Expand/Shrink

utf16_to_utf32

Definition: dword_sequence utf32 = utf16_to_utf32(sequence utf16)
-- or --
string utf8 = utf16_to_utf8(sequence utf16)
Description: Convert a UTF-16 sequence to UTF-32.

Returns a dword_sequence.
pwa/p2js: Not supported, mainly because I cannot think of any good reason to support utf16 in a browser 😀.
It would probably be fairly easy, apart from the fact that p2js.js (now) uses codePointAt() in preference to charCodeAt().
Comments: The input should not contain any elements outside the range 0..#FFFF, or any unmatched surrogates (any values in the range #D800..#DFFF must be present in matching pairs), and the output should not contain any elements outside the range 0..#10FFFF, or any values in the range #D800..#DFFF. Any such erroneous values are replaced with the element value #FFFD.
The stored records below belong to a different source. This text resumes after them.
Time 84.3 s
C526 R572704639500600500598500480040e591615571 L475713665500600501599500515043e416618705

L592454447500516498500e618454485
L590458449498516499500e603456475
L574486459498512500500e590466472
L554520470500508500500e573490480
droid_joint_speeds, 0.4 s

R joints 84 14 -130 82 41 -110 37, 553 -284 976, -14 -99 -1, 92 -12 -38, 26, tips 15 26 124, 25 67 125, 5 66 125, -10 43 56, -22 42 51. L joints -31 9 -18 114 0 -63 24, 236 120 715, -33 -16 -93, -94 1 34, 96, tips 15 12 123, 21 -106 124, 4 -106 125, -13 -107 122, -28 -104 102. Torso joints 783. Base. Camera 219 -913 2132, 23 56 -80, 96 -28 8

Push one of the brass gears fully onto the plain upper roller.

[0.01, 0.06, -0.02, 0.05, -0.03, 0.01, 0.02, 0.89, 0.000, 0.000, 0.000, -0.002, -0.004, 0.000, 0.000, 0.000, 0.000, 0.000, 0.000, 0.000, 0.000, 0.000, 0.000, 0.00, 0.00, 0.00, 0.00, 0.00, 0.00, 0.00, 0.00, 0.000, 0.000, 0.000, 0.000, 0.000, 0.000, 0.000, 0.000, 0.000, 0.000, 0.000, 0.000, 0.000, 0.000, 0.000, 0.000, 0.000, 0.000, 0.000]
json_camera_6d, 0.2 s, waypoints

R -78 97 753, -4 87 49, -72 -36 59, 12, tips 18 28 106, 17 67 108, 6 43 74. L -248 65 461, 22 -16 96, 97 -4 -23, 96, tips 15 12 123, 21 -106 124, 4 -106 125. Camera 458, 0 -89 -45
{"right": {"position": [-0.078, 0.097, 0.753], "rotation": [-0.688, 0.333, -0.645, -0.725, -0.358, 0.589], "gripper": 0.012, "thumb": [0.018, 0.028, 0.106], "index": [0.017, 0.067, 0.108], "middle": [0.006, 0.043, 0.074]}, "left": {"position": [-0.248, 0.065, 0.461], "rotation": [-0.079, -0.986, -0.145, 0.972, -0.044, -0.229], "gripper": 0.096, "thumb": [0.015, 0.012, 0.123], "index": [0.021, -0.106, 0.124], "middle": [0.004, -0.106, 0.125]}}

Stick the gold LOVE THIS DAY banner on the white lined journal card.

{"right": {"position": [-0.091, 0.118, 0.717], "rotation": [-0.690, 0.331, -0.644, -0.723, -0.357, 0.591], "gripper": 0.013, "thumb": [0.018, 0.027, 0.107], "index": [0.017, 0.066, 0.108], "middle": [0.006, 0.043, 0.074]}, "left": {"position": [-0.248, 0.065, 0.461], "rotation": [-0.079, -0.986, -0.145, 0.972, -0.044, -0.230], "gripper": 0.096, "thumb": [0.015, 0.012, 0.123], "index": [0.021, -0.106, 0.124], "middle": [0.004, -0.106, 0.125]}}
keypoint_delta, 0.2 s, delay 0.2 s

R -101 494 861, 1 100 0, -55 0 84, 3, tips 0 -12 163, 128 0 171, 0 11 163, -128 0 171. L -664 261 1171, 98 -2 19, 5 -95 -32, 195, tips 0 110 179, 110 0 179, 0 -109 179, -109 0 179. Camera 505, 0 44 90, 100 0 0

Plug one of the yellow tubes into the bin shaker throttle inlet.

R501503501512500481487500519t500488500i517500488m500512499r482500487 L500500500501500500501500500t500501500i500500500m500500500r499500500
Unlike utf8_to_utf32() there is no optional fail_flag, and when necessary you must manually check for the presence of any #FFFD in the return, rather than a return of -1.

Note, however, the input can legally contain #FFFD, which are returned unaltered, so technically it is more #FFFD in the output than were in the input that constitutes an error.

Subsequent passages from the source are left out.